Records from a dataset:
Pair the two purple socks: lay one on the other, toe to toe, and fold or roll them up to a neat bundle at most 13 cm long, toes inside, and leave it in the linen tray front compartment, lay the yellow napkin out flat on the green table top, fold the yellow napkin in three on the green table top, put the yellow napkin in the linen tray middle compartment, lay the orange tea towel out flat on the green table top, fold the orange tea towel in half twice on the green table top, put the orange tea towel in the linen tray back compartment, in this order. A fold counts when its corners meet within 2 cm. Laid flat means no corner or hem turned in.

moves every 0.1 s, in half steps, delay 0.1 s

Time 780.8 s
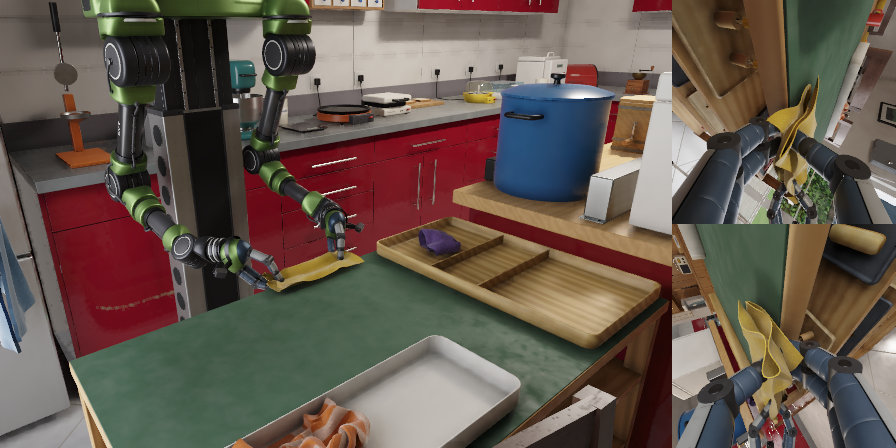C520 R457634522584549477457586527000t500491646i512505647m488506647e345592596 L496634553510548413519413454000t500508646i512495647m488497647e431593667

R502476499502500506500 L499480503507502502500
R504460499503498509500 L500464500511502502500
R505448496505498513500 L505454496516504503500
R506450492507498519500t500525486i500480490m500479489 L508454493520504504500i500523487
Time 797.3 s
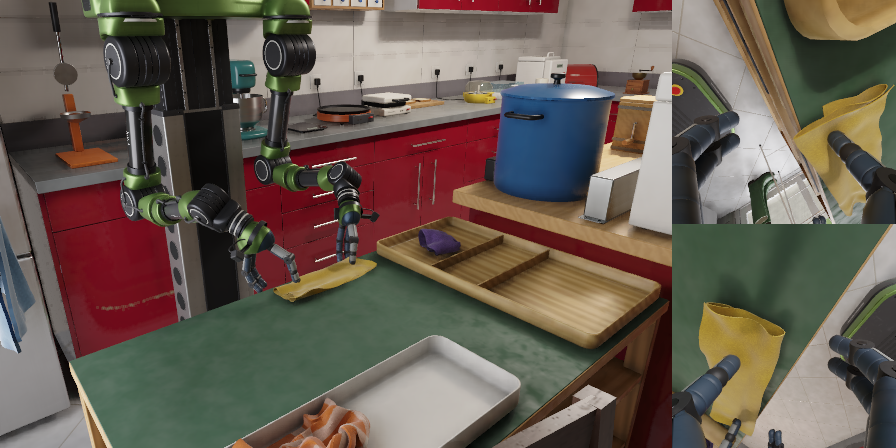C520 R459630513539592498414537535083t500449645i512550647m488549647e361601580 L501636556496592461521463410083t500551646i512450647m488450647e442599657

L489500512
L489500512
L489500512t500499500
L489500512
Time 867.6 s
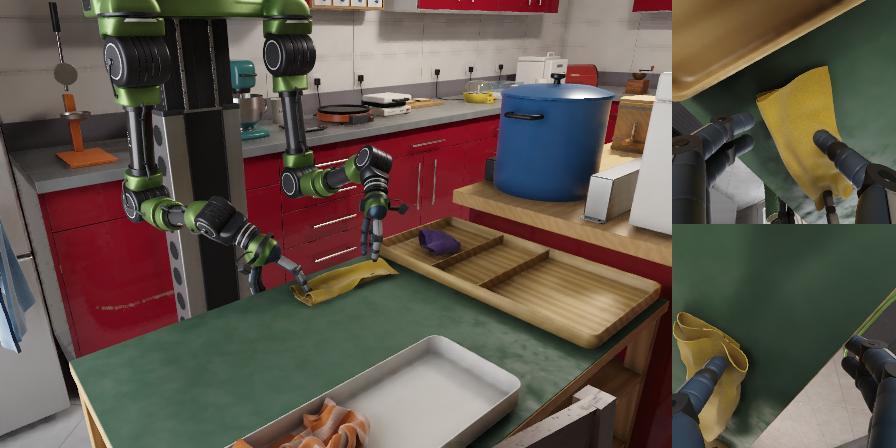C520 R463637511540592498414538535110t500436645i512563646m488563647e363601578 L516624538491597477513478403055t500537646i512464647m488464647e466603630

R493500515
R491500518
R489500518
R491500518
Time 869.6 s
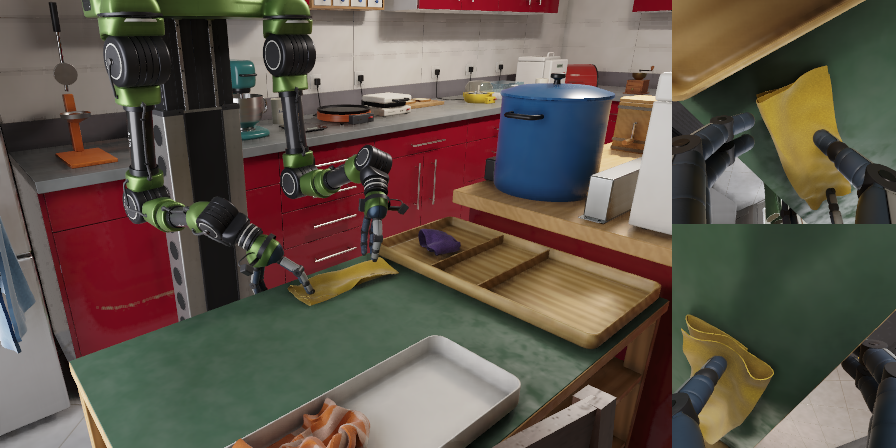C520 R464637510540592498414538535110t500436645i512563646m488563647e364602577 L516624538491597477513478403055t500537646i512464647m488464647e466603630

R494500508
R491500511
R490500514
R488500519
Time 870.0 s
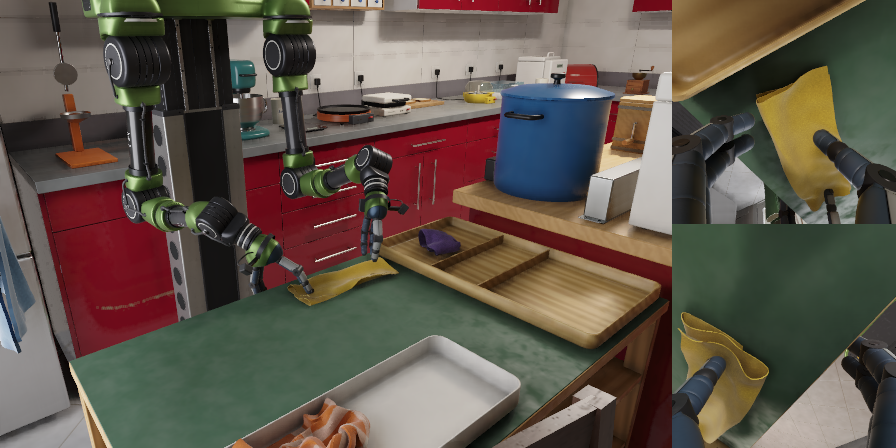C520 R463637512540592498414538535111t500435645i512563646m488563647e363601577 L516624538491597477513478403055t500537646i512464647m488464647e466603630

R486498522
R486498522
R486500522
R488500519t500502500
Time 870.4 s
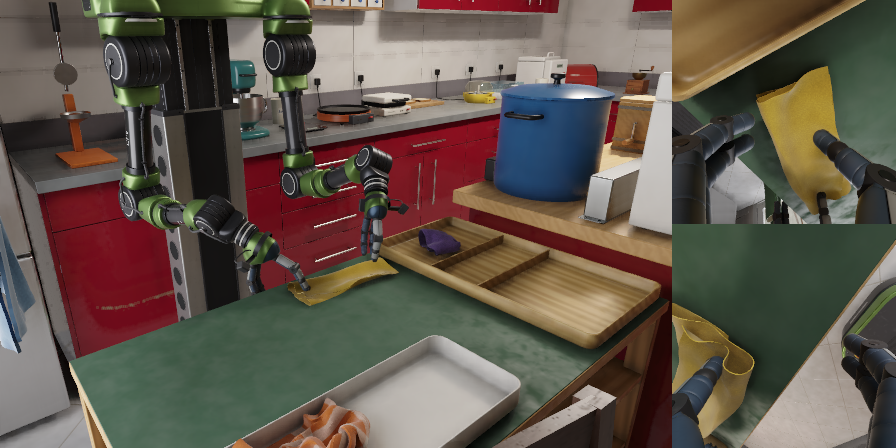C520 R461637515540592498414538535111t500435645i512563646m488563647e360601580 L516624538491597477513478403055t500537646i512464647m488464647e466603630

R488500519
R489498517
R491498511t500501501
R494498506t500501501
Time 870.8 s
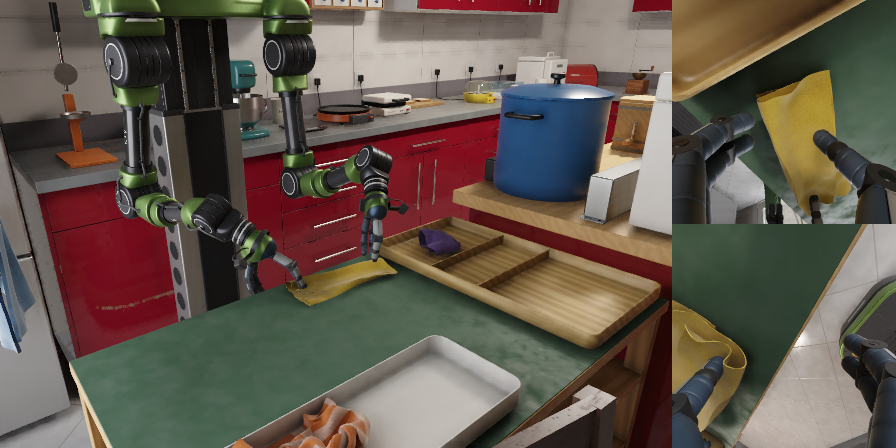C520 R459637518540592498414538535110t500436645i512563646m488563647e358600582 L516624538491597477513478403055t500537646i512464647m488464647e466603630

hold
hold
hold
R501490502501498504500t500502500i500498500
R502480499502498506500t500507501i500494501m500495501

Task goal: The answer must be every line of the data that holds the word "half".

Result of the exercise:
Pair the two purple socks: lay one on the other, toe to toe, and fold or roll them up to a neat bundle at most 13 cm long, toes inside, and leave it in the linen tray front compartment, lay the yellow napkin out flat on the green table top, fold the yellow napkin in three on the green table top, put the yellow napkin in the linen tray middle compartment, lay the orange tea towel out flat on the green table top, fold the orange tea towel in half twice on the green table top, put the orange tea towel in the linen tray back compartment, in this order. A fold counts when its corners meet within 2 cm. Laid flat means no corner or hem turned in.
moves every 0.1 s, in half steps, delay 0.1 s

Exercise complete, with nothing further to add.